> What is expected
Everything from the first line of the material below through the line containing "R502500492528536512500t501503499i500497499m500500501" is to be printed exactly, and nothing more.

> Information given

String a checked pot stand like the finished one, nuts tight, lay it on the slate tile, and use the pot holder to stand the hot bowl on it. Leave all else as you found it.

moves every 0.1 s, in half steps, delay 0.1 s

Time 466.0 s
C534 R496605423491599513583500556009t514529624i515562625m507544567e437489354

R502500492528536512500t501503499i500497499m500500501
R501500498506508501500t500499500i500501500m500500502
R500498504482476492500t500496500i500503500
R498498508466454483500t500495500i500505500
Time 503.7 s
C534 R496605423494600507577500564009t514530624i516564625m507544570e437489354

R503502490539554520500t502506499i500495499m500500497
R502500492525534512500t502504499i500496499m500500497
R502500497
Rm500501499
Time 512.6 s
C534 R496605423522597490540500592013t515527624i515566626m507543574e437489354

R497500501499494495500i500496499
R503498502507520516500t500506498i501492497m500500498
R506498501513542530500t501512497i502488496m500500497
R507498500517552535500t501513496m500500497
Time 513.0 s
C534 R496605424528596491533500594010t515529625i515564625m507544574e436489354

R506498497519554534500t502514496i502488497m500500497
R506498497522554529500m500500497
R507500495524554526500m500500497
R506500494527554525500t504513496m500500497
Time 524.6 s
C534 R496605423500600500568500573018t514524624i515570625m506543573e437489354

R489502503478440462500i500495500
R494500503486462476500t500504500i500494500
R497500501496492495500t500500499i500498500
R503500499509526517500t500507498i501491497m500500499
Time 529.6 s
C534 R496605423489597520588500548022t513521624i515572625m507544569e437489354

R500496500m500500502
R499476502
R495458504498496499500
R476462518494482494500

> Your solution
String a checked pot stand like the finished one, nuts tight, lay it on the slate tile, and use the pot holder to stand the hot bowl on it. Leave all else as you found it.

moves every 0.1 s, in half steps, delay 0.1 s

Time 466.0 s
C534 R496605423491599513583500556009t514529624i515562625m507544567e437489354

R502500492528536512500t501503499i500497499m500500501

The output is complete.